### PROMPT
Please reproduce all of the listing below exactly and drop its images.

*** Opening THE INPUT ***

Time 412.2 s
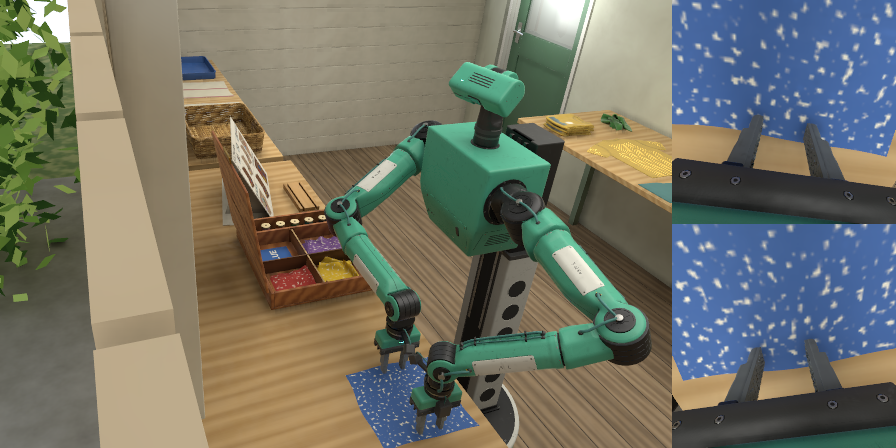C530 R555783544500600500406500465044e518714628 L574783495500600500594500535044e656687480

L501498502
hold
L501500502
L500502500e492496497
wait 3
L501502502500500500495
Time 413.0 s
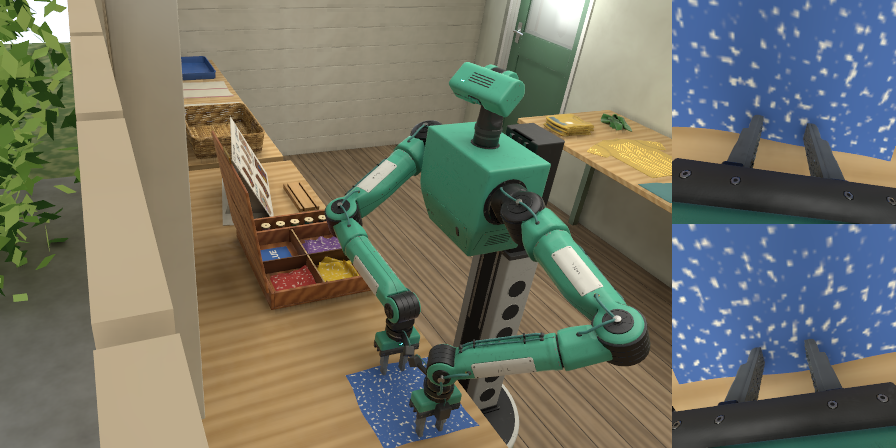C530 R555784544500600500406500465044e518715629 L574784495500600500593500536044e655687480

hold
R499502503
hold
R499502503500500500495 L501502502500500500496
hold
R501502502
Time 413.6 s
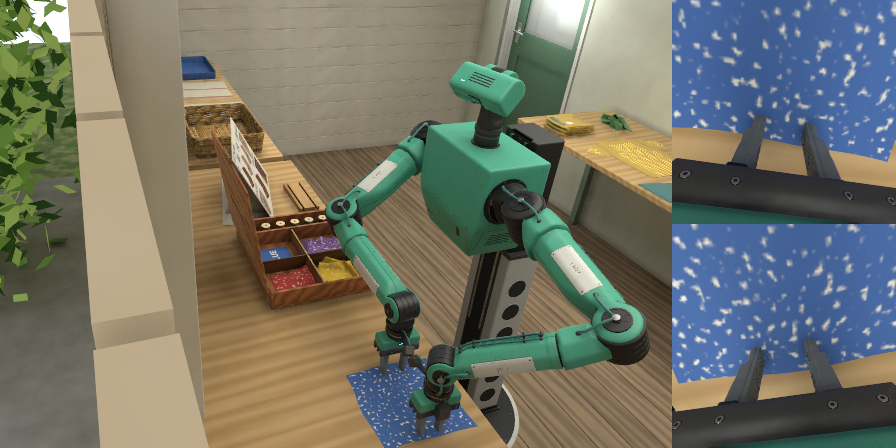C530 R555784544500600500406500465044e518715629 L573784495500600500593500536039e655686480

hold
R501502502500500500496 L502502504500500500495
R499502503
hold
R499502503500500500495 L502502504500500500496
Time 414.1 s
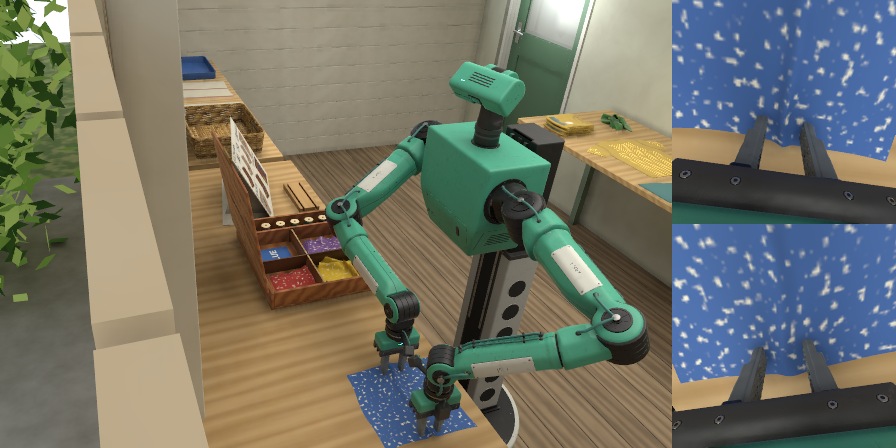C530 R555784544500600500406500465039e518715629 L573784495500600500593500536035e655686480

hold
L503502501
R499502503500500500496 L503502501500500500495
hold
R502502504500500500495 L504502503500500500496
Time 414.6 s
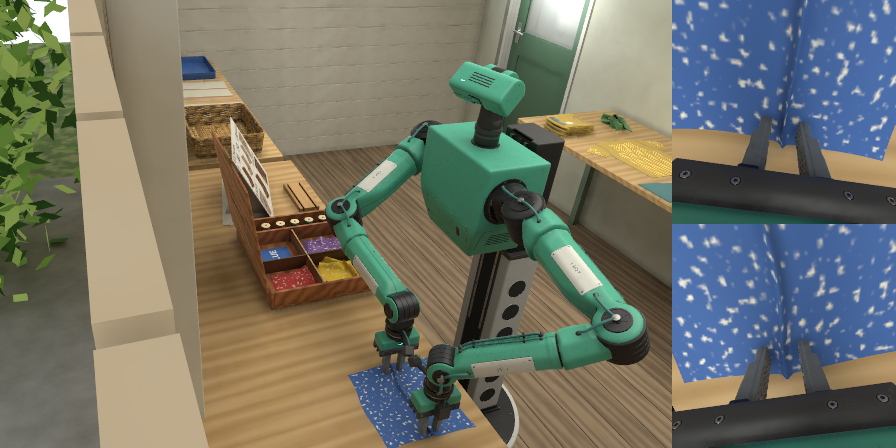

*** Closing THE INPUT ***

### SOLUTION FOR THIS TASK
Time 412.2 s
C530 R555783544500600500406500465044e518714628 L574783495500600500594500535044e656687480

L501498502
hold
L501500502
L500502500e492496497
wait 3
L501502502500500500495
Time 413.0 s
C530 R555784544500600500406500465044e518715629 L574784495500600500593500536044e655687480

hold
R499502503
hold
R499502503500500500495 L501502502500500500496
hold
R501502502
Time 413.6 s
C530 R555784544500600500406500465044e518715629 L573784495500600500593500536039e655686480

hold
R501502502500500500496 L502502504500500500495
R499502503
hold
R499502503500500500495 L502502504500500500496
Time 414.1 s
C530 R555784544500600500406500465039e518715629 L573784495500600500593500536035e655686480

hold
L503502501
R499502503500500500496 L503502501500500500495
hold
R502502504500500500495 L504502503500500500496
Time 414.6 s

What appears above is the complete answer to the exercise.